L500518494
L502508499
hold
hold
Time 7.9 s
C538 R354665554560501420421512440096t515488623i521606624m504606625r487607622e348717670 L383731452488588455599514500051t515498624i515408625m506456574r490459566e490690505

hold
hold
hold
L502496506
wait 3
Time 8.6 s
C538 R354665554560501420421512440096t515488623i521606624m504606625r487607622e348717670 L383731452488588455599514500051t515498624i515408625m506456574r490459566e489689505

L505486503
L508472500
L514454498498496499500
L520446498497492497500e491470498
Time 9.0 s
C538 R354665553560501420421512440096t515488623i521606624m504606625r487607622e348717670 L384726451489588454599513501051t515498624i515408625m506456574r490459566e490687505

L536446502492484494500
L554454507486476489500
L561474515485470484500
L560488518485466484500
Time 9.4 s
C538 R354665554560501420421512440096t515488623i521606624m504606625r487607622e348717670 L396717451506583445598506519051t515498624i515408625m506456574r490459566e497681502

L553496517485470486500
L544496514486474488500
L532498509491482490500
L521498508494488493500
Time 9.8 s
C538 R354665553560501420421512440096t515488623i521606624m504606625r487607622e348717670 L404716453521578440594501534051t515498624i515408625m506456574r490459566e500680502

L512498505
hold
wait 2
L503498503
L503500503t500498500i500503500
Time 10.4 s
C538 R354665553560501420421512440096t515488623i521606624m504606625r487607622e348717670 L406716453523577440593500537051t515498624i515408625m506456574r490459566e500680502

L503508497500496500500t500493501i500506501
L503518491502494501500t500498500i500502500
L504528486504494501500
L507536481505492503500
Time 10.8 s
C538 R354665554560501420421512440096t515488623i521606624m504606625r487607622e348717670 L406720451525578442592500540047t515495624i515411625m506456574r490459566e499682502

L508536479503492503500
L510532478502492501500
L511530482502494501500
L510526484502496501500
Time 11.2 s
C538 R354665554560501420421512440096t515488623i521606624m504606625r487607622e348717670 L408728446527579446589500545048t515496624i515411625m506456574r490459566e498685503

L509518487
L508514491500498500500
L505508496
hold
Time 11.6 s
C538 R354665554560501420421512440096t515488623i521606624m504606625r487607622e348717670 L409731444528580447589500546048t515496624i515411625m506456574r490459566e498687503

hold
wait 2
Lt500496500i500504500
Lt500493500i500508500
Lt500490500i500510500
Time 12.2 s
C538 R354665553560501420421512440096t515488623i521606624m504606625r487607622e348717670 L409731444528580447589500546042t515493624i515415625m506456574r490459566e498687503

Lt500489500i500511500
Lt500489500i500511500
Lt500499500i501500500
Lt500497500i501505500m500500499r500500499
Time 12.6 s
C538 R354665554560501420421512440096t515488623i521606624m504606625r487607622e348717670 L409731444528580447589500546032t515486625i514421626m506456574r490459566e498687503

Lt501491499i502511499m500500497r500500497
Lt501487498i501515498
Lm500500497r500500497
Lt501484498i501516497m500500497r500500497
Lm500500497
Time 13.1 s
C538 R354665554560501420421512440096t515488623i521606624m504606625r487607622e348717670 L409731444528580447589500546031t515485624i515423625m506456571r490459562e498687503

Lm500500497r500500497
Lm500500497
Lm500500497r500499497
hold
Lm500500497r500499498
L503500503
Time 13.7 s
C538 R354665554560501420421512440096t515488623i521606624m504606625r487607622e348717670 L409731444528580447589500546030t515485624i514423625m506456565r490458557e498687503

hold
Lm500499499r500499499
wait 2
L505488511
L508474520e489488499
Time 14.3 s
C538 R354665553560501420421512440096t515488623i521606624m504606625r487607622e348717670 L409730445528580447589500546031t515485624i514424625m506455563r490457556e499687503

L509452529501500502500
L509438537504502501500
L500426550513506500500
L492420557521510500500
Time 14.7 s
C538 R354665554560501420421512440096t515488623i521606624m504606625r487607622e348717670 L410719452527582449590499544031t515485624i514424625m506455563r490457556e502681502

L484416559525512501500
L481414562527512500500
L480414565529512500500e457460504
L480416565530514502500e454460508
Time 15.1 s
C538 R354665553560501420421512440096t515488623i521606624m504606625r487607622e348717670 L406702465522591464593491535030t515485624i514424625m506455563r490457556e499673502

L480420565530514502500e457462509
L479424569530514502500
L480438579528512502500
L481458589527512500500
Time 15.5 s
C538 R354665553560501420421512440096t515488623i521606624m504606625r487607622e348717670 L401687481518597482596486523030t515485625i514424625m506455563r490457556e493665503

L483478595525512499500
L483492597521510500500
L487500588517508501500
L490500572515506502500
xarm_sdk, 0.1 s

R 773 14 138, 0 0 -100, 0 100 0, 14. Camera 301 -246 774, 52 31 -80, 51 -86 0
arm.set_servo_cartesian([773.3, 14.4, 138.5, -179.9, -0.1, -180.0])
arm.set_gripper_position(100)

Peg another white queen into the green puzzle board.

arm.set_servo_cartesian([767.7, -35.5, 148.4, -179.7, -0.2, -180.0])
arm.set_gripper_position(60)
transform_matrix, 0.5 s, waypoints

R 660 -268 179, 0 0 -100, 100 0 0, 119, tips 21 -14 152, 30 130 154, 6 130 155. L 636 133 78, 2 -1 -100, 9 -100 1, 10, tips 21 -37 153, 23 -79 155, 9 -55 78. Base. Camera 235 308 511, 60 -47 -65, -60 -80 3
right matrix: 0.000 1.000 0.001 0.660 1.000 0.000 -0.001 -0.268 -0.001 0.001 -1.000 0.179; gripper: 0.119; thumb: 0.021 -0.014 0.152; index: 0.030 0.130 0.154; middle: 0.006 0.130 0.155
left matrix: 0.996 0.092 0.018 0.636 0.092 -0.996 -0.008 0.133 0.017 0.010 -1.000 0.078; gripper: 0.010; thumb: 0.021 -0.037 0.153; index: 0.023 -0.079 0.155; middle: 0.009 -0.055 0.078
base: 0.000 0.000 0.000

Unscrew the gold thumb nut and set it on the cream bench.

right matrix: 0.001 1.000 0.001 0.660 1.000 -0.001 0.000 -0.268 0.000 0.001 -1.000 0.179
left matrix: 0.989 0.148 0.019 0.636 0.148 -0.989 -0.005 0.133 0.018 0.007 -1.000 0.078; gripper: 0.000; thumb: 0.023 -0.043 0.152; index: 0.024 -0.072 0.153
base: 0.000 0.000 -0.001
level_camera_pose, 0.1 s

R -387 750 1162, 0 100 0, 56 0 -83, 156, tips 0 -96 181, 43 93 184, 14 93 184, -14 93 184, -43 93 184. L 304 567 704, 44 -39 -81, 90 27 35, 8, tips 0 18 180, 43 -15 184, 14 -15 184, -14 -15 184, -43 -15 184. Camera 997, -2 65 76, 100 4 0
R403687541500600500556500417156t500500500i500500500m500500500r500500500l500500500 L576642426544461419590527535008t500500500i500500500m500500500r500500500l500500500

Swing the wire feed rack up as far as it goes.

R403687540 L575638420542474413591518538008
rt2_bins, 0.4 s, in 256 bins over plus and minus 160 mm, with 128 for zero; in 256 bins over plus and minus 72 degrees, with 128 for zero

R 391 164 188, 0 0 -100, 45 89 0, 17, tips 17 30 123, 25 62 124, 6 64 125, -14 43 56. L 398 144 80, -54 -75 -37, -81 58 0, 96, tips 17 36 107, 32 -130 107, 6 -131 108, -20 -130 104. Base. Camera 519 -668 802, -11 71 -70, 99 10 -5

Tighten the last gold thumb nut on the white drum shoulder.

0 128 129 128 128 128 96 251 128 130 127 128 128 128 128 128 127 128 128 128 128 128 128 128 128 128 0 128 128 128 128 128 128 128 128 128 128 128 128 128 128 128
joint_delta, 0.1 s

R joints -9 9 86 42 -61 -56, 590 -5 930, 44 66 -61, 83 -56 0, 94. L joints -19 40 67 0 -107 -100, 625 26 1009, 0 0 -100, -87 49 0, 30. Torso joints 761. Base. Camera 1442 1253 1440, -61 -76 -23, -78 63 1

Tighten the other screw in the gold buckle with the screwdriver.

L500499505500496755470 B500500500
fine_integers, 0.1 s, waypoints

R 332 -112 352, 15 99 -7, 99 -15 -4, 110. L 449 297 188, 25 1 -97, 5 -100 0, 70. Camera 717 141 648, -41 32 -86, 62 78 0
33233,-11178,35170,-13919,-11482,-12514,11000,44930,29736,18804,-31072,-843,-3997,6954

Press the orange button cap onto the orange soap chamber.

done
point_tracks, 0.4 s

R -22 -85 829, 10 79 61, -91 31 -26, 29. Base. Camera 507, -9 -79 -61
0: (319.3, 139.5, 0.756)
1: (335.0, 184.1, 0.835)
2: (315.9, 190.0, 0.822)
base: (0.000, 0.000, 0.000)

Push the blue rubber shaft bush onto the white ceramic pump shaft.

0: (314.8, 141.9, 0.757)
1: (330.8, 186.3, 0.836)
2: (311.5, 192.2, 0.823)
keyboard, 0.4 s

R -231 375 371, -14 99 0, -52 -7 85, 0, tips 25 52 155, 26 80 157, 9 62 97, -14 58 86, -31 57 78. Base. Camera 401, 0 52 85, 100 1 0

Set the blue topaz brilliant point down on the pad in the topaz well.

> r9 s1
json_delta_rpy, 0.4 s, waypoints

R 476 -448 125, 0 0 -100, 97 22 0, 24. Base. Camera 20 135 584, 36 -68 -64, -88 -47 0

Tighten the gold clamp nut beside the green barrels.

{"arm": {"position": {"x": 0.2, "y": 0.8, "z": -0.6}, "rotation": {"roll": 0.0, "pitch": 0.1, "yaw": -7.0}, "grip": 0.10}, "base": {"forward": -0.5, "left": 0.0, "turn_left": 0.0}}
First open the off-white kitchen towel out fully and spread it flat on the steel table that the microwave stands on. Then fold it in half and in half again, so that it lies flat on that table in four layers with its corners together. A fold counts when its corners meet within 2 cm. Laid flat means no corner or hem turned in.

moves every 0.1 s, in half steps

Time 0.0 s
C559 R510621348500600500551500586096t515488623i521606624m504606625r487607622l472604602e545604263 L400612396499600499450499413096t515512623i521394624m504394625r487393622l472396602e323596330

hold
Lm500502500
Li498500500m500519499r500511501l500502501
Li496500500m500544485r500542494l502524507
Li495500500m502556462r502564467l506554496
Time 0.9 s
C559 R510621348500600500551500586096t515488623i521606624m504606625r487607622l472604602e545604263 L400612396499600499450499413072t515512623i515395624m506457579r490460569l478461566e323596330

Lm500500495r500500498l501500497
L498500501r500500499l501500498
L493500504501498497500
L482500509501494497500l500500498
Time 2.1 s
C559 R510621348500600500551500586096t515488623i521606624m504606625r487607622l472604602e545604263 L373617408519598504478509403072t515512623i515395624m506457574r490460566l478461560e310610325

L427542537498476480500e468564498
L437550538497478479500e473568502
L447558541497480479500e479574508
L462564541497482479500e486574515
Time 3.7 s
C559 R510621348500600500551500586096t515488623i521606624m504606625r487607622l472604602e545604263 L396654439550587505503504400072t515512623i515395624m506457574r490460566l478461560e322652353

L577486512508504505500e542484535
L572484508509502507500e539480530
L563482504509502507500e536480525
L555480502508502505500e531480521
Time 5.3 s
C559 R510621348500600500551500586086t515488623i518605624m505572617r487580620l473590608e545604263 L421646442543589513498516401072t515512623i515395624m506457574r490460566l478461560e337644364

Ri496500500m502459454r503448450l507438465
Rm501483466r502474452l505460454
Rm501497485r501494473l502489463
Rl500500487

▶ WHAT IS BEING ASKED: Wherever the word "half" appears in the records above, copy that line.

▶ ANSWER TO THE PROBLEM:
First open the off-white kitchen towel out fully and spread it flat on the steel table that the microwave stands on. Then fold it in half and in half again, so that it lies flat on that table in four layers with its corners together. A fold counts when its corners meet within 2 cm. Laid flat means no corner or hem turned in.
moves every 0.1 s, in half steps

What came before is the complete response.